Молодой, даровитый, ни гроша за душой, в придачу катаракта на левом глазу и чересчур чувствительный желудок. Н-да, а все-таки самое притягательное и неотразимое в моей внешности – по-прежнему глаза.

* * *

В старом бродвейском кинотеатре «Стрэнд» работал билетером мой приятель, и, зная, что одно хлебное место я только что потерял, а другого не успел подыскать, он посоветовал мне туда обратиться: им как раз нужен билетер, и, если форма моего предшественника придется мне впору, может, я получу место. По счастью, прежний билетер был примерно моего роста и сложения. Так что меня взяли. «Стрэнд» приманивал публику фильмом «Касабланка», классической лентой времен второй мировой войны; сценарий ее был написан специально для двух восходящих звезд – Ингрид Бергман и Хемфри Богарта, и они в самом деле играли очень здорово; в картине участвовали также обаятельнейший «толстяк» Сидней Гринстрит, Питер Лорре и Пол Хенрид, и в довершение всего там исполнялась бессмертная старая песенка «Пусть время уходит…». В те годы, да еще когда шла такая завлекательная картина, кинотеатры на Бродвее были буквально переполнены, и билетерам приходилось перекрывать проходы плюшевой лентой, чтобы сдерживать зрителей, пока не придет время их пускать. Сперва меня поставили у одного из проходов, и как-то перед началом вечернего сеанса дама неимоверной толщины прорвалась сквозь плюшевое заграждение и устремилась вперед – видимо, рассчитывая усесться прямо на экран, – а когда я попытался было ее задержать, стукнула меня по голове сумочкой, такой тяжеленной, словно она была набита золотыми слитками.

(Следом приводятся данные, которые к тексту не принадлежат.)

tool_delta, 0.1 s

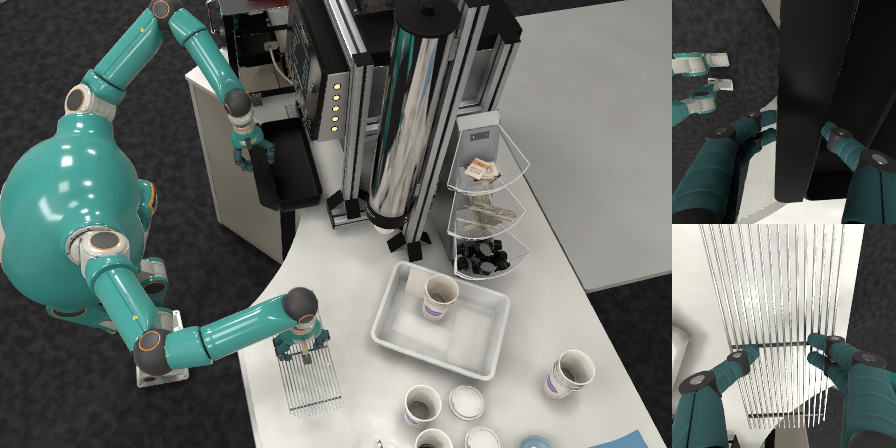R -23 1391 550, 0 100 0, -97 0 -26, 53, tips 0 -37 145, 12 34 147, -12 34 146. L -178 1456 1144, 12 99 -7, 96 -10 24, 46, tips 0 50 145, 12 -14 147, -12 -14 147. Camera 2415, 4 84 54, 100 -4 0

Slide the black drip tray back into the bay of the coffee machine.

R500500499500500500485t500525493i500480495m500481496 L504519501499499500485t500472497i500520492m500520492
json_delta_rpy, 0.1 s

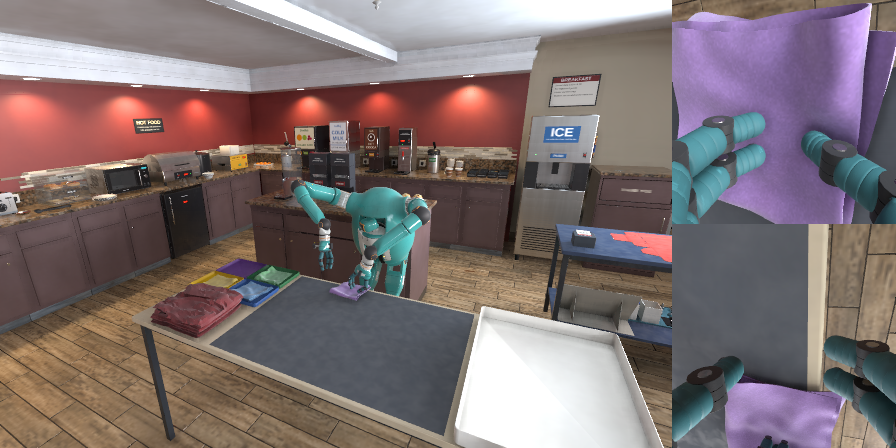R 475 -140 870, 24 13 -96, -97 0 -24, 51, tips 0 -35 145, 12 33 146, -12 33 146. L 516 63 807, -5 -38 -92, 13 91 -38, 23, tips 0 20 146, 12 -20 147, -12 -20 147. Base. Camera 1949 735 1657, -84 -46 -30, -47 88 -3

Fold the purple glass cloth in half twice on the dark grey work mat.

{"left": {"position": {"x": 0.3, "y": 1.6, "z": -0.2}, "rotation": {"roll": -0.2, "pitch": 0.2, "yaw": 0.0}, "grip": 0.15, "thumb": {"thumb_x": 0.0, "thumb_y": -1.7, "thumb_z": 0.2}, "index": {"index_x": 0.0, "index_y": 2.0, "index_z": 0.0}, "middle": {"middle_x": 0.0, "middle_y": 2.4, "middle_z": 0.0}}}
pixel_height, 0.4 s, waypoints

А еще мне вспоминается, как там же, в «Стрэнде», я стою у входа, в ярком свете, и руками в белых перчатках регулирую поток зрителей: «Леди и джентльмены, сюда, пожалуйста, сюда!» – или же увещеваю их, чтобы подождали немного. И хотя «Касабланка» шла несколько месяцев, я всякий раз ухитрялся послушать «Пусть время уходит…».

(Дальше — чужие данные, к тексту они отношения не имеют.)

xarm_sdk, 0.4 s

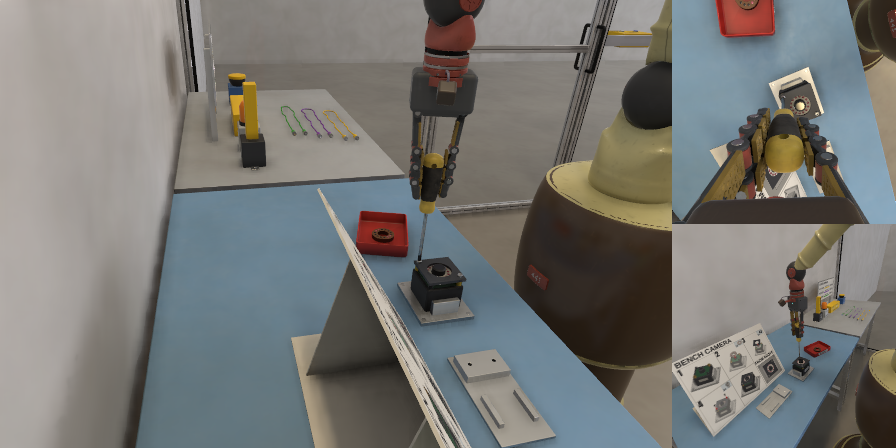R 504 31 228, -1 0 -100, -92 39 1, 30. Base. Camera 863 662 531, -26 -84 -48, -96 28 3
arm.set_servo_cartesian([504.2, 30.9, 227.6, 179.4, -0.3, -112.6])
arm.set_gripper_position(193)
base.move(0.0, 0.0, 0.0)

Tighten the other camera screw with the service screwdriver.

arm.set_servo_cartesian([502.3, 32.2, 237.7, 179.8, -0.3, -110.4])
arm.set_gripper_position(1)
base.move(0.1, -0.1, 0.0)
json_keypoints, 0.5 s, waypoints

Платили мне семнадцать долларов в неделю, этого хватало на койку в общежитии Ассоциации молодых христиан, да еще семь долларов оставалось на еду. И было мне хорошо…

Потом вдруг Одри вызвала меня к себе в контору и сообщила, что запродала меня голливудской кинофирме «Метро-Голдвин-Мейер». Сделка была оптовая: одновременно со мной она запродала художника-декоратора Лемюэла Айерса и молодого танцовщика – не могу так вот, сразу, вспомнить его фамилию.